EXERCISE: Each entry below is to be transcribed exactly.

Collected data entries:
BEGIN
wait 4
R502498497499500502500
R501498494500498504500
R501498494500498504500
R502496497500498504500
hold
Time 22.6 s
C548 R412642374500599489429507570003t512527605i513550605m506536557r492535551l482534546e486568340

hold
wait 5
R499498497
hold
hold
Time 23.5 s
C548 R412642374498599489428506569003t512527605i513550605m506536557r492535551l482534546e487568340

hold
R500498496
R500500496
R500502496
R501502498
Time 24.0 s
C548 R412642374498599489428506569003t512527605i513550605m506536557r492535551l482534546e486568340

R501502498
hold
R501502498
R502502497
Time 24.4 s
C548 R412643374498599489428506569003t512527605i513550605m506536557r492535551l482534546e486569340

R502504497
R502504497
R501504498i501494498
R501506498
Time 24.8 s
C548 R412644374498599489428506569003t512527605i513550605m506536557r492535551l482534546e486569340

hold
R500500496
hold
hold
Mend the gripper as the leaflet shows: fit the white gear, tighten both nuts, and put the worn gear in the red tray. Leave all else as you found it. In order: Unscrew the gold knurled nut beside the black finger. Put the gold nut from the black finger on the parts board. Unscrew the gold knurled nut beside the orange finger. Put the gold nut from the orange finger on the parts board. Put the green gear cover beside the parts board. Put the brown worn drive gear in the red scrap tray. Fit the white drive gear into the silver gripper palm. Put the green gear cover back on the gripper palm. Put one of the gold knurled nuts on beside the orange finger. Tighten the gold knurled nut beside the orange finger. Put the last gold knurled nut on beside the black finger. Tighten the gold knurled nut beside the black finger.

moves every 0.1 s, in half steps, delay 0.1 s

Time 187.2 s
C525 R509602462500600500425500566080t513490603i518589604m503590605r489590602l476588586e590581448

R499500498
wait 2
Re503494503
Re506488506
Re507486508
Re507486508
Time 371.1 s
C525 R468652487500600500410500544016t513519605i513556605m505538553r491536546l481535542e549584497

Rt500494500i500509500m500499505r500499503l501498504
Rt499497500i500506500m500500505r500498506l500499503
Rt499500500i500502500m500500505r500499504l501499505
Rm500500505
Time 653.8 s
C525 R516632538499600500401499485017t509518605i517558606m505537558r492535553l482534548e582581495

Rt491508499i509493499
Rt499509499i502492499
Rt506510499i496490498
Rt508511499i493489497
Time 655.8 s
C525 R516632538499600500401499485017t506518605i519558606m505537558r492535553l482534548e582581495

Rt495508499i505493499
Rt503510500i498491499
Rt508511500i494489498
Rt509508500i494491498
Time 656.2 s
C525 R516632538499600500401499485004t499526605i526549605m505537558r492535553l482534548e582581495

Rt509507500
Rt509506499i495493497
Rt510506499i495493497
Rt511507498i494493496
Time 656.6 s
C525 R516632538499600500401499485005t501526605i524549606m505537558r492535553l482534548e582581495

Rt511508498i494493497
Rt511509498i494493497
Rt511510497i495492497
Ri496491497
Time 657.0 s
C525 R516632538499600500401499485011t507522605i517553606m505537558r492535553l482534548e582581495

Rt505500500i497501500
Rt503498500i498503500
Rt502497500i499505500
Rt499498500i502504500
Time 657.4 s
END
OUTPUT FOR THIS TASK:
wait 4
R502498497499500502500
R501498494500498504500
R501498494500498504500
R502496497500498504500
hold
Time 22.6 s
C548 R412642374500599489429507570003t512527605i513550605m506536557r492535551l482534546e486568340

hold
wait 5
R499498497
hold
hold
Time 23.5 s
C548 R412642374498599489428506569003t512527605i513550605m506536557r492535551l482534546e487568340

hold
R500498496
R500500496
R500502496
R501502498
Time 24.0 s
C548 R412642374498599489428506569003t512527605i513550605m506536557r492535551l482534546e486568340

R501502498
hold
R501502498
R502502497
Time 24.4 s
C548 R412643374498599489428506569003t512527605i513550605m506536557r492535551l482534546e486569340

R502504497
R502504497
R501504498i501494498
R501506498
Time 24.8 s
C548 R412644374498599489428506569003t512527605i513550605m506536557r492535551l482534546e486569340

hold
R500500496
hold
hold
Mend the gripper as the leaflet shows: fit the white gear, tighten both nuts, and put the worn gear in the red tray. Leave all else as you found it. In order: Unscrew the gold knurled nut beside the black finger. Put the gold nut from the black finger on the parts board. Unscrew the gold knurled nut beside the orange finger. Put the gold nut from the orange finger on the parts board. Put the green gear cover beside the parts board. Put the brown worn drive gear in the red scrap tray. Fit the white drive gear into the silver gripper palm. Put the green gear cover back on the gripper palm. Put one of the gold knurled nuts on beside the orange finger. Tighten the gold knurled nut beside the orange finger. Put the last gold knurled nut on beside the black finger. Tighten the gold knurled nut beside the black finger.

moves every 0.1 s, in half steps, delay 0.1 s

Time 187.2 s
C525 R509602462500600500425500566080t513490603i518589604m503590605r489590602l476588586e590581448

R499500498
wait 2
Re503494503
Re506488506
Re507486508
Re507486508
Time 371.1 s
C525 R468652487500600500410500544016t513519605i513556605m505538553r491536546l481535542e549584497

Rt500494500i500509500m500499505r500499503l501498504
Rt499497500i500506500m500500505r500498506l500499503
Rt499500500i500502500m500500505r500499504l501499505
Rm500500505
Time 653.8 s
C525 R516632538499600500401499485017t509518605i517558606m505537558r492535553l482534548e582581495

Rt491508499i509493499
Rt499509499i502492499
Rt506510499i496490498
Rt508511499i493489497
Time 655.8 s
C525 R516632538499600500401499485017t506518605i519558606m505537558r492535553l482534548e582581495

Rt495508499i505493499
Rt503510500i498491499
Rt508511500i494489498
Rt509508500i494491498
Time 656.2 s
C525 R516632538499600500401499485004t499526605i526549605m505537558r492535553l482534548e582581495

Rt509507500
Rt509506499i495493497
Rt510506499i495493497
Rt511507498i494493496
Time 656.6 s
C525 R516632538499600500401499485005t501526605i524549606m505537558r492535553l482534548e582581495

Rt511508498i494493497
Rt511509498i494493497
Rt511510497i495492497
Ri496491497
Time 657.0 s
C525 R516632538499600500401499485011t507522605i517553606m505537558r492535553l482534548e582581495

Rt505500500i497501500
Rt503498500i498503500
Rt502497500i499505500
Rt499498500i502504500
Time 657.4 s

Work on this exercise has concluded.